The doctor shrugged. “I don’t know, Mr. Hogan. I really don’t know.”
The room filled with a buzz like a swarm of bees. Jake was covered by a luminous mass. I shuddered.
The luminous mass swirled like a tropical storm on a radar screen. Underneath it I could make out traces of my son’s body, his face, his mouth: his lips curled into what seemed a smile.
“So, is he dead?” I asked the doctor.
“All vitals are normal,” the doctor said.
I glanced around. Zelda stood entranced by something flitting about her mouth like dust motes.
Warmth radiated up my forearm. My body tingled as if jolted by a static charge.
Then Jake’s body shimmered as if caught in a staticky gold lamé wrap. This thing had consumed him. All that remained of my son was a pattern of energy.
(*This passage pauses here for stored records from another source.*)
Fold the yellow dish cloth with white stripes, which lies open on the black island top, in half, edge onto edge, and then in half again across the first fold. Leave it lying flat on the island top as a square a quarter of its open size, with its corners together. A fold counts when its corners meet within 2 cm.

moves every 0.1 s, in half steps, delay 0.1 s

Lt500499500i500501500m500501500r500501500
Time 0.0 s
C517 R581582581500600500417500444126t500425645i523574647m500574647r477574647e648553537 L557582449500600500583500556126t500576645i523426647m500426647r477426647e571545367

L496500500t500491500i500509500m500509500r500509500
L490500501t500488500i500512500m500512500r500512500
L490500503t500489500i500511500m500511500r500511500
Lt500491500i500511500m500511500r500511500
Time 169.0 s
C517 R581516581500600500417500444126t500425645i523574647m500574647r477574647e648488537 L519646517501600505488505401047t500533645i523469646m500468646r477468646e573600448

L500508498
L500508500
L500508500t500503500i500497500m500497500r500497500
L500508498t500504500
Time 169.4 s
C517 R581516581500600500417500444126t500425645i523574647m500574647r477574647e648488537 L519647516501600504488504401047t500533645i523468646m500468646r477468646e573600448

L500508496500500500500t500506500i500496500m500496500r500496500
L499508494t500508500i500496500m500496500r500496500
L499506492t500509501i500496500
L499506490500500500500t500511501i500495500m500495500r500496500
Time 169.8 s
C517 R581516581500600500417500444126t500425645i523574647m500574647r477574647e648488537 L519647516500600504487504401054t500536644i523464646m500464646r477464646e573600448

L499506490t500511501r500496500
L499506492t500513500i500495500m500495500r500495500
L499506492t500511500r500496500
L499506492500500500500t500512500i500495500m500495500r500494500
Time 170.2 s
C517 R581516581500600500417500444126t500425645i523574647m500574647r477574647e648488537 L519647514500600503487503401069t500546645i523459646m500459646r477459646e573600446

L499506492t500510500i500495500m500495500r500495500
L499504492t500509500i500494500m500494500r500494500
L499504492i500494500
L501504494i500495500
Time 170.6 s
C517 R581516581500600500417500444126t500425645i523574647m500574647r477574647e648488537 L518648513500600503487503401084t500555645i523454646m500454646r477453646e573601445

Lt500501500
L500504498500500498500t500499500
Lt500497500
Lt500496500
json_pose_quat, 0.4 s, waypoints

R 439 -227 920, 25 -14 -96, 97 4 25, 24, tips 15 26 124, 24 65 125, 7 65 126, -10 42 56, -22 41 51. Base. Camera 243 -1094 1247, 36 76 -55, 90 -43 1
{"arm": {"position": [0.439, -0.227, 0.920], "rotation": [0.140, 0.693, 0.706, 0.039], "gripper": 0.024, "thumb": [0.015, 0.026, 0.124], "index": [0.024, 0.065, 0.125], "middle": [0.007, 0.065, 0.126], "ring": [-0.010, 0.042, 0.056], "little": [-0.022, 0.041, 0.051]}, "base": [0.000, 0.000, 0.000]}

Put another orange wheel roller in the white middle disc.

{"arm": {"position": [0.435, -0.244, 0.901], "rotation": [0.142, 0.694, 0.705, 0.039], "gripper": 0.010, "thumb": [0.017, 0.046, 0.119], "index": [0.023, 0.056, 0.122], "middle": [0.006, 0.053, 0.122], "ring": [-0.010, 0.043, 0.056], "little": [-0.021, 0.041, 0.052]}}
“I was so wrong about this,” I said. “Wrong about it all. I should have let him live as he was.”
I’m here, Daddy. The voice was powder-soft. Where, exactly, it was coming from, I didn’t know, but it was Jake’s. It seemed to sift underneath the fading bleats of his heart monitor like the soft ring of a xylophone. Come with me. We can play.
I reached out for the voice and felt as if I was suspended between stars, a ribbon of consciousness touching two worlds.
I listened to Jake’s voice, a child’s voice. It drew me to him. Zelda listened, too. I reached for her hand. She took it without looking at me.
Jake was as he should be, whole, alive, and given a voice.
The ’bots formed around us as Zelda and I walked toward Jake, this new child, this new life. We seemed happy, a family, once again, stepping from one world to something new and wondrous.